Submission to Parliamentary Urban Affairs Sub-Committee by Milton Keynes Council



    —  Milton Keynes is larger, later and at lower gross density than other UK new towns.

    —  The visual impact of the town is very strong, especially the landscape and road system.

    —  Its dependence on a grid road system is not found in other new towns.

    —  Its low density and grid systems produces poor bus services.

    —  A dispersed landuse pattern further undermines bus viability.

    —  Milton Keynes' road and landscape layout is illegible and people get lost.

    —  The city's landscaping was often severely overplanted, now needing radical interventions.

    —  The city centre (Central Milton Keynes) and local centres were generally commercially focused, with little emphasis on quality of citizens` lives, inclusion, diversity, etc.

    —  Central Milton Keynes is only now benefiting from recent proposals for remodelling and diversification.

    —  Interventions by Milton Keynes Development Corporation in Milton Keynes' older towns were few and generally unfortunate.

    —  Experiments in non-traditional building types left a legacy of mistakes, particularly in public housing.

    —  Urgency to build rapidly produced expedient quick-fixes that have not lasted, or have needed remediation.


    —  An expensive infrastructure that looks nice but costs.
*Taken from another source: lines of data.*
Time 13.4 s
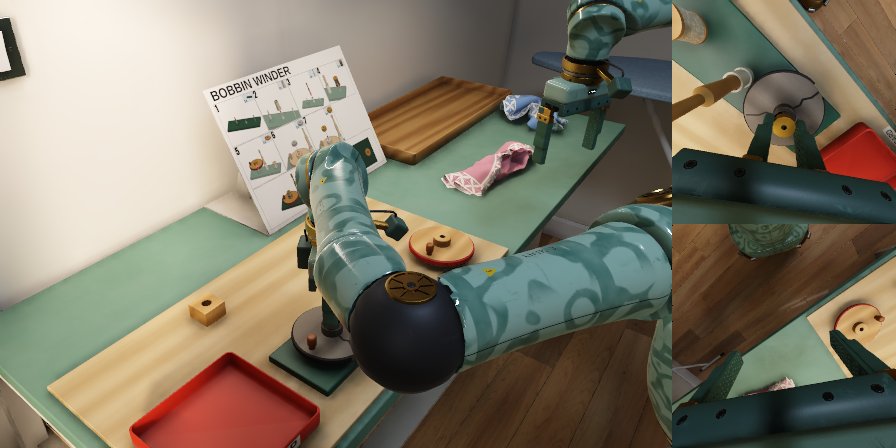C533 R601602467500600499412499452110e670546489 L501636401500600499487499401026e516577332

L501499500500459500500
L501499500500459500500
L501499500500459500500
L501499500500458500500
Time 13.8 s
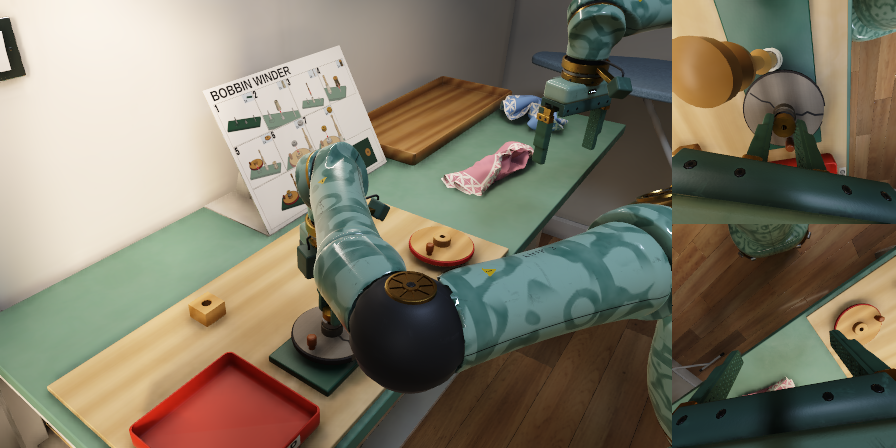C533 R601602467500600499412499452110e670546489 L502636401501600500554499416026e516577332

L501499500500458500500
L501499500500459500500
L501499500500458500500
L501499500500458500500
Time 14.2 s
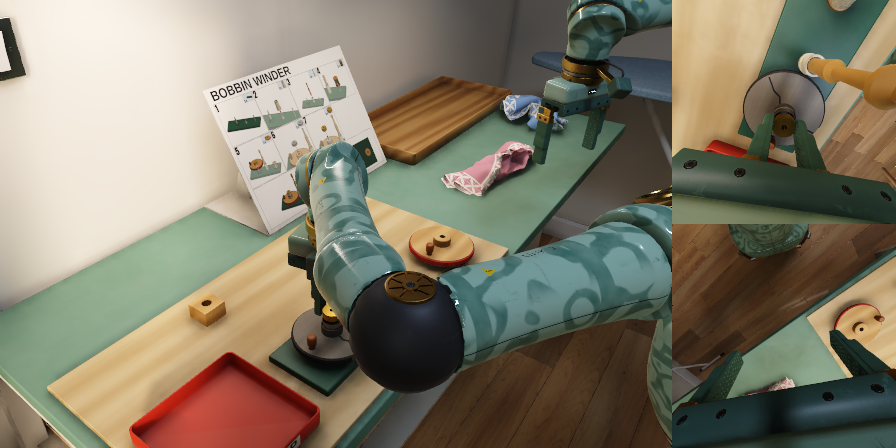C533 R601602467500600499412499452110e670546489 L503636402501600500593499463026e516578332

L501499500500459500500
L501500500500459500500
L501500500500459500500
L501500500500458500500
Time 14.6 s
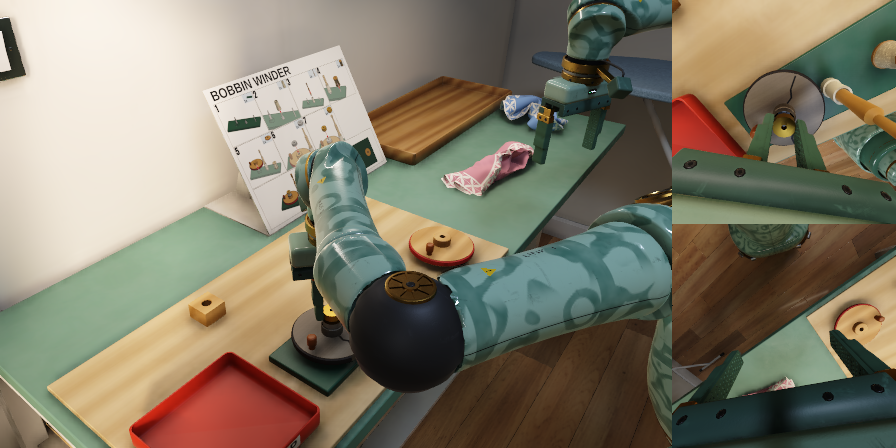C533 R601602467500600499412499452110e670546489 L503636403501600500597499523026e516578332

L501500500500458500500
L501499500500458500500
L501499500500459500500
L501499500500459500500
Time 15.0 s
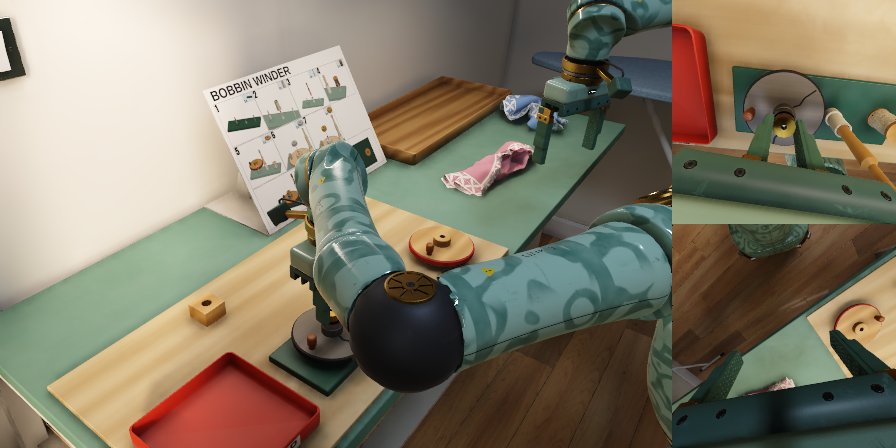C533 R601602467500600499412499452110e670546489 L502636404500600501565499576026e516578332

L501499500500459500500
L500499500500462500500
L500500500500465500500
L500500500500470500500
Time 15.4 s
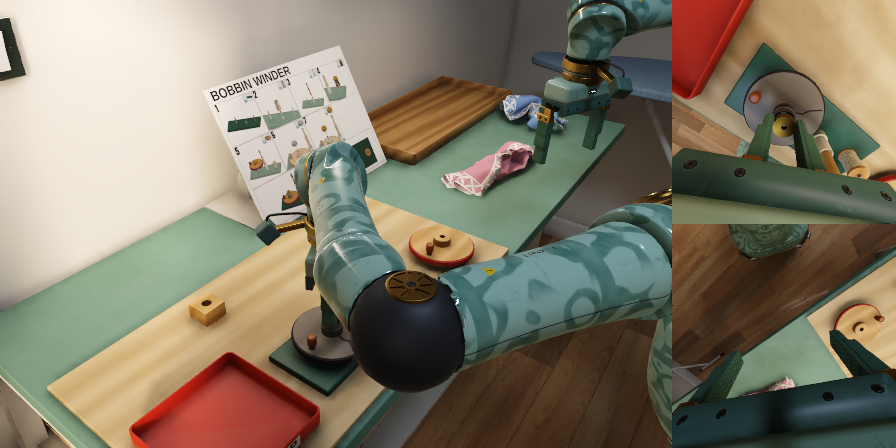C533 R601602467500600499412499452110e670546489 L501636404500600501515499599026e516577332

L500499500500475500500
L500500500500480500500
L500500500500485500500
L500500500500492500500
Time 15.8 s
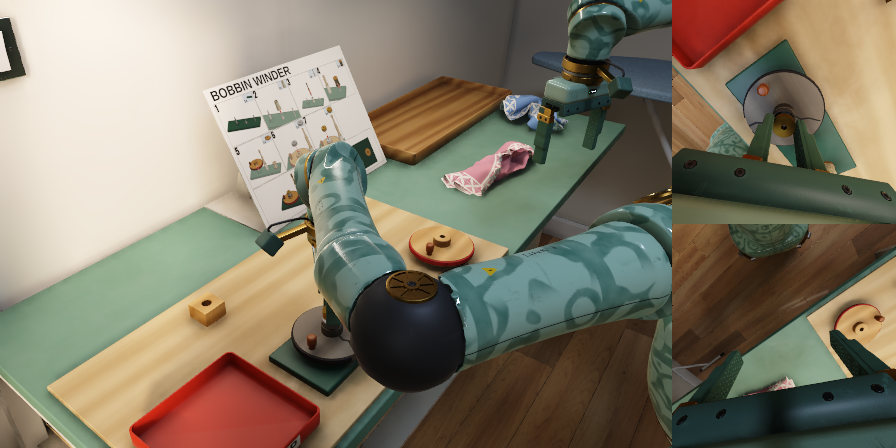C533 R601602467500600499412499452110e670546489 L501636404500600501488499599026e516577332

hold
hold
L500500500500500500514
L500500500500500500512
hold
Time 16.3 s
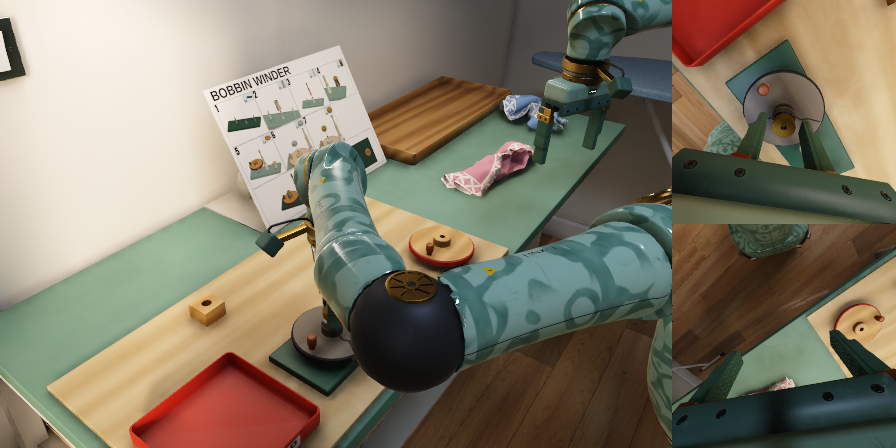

    —  Extensive 70s infrastructure is now prone to synchronised obsolescence.

    —  Milton Keynes older towns doubly disadvantaged—accelerated obsolescence particularly in Bletchley.
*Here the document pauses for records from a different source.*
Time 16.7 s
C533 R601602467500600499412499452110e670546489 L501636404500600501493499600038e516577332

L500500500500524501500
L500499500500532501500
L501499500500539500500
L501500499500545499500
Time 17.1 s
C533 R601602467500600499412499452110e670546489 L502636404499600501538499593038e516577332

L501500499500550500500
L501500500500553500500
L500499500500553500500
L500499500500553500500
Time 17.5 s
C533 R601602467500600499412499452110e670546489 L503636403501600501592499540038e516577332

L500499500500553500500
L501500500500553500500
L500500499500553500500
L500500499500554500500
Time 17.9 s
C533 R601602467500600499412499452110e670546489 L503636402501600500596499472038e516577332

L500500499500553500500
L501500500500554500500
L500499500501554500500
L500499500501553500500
    —  The ongoing cost of running Milton Keynes was not part of the design, with many unfunded and underfunded elements.

    —  The unsupervised network of redways, indirect and under-used, encourage a fear of crime now being tackled with Thames Valley Police.
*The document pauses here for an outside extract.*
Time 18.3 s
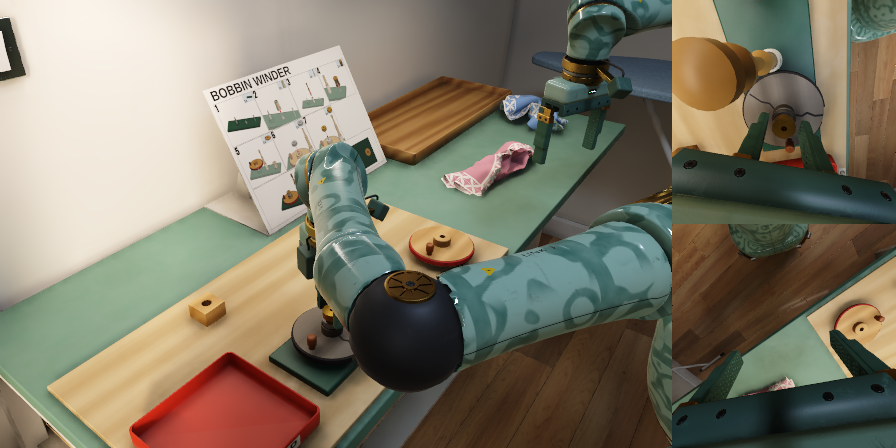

    —  The city centre is not geared up to 21st century and 18 to 24 hour activities now becoming normal.

    —  Skewed demographic patterns, both very young and very old populations, put unusual pressures on services.

    —  Service provision is volatile, having to stretch across declining older areas and rapidly developing new ones.

    —  Milton Keynes currently runs one of the largest new school-building programmes of any LEA.

    —  Facilities are no longer provided up-front by a well-funded Milton Keynes Development Corporation (community development, burials, waste).

    —  Planning gain on an estimated £100 million disposals by English Partnerships each year is not available to subsidise new facilities.

    —  Under the current Standard Spending Assessment regime, the data lag results in "lost" funding for 6,000 residents, equivalent to £3.6 million per annum.


    —  Milton Keynes is very car friendly great if you have one, or two (25 per cent of households did not in 1991).

    —  There is a disincentive to use public transport, which therefore has compound decline.

    —  Milton Keynes' city centre (and elsewhere) promotes expectation of free parking.

    —  Those without a car face compound disadvantage (40 per cent of households in some areas).


    —  Villages subsumed into Milton Keynes have generally done well, and represent delightful fragments of the past.

    —  Towns subsumed into Milton Keynes fare much worse, with accelerated obsolescence.

    —  Only Stony Stratford, medieval coaching town, has found a niche.

    —  Intervention into older towns was limited and often destructive, typically in Bletchley and Wolverton.

    —  Milton Keynes thus simultaneously faces pressures for new town development and traditional regeneration.

    —  Other new towns have received more investment to older areas (Central Lancashire; Peterborough; Warrington) than Milton Keynes.

    —  EP has only latterly become interested in helping renaissance and regeneration in Milton Keynes Bletchley, Wolverton, Central Milton Keynes.


    —  New Towns are traditionally the home of New Town Blues, exacerbated by the very social mobility that represents their economic strength. Family stability is shakier and support networks are weaker than those in traditional communities.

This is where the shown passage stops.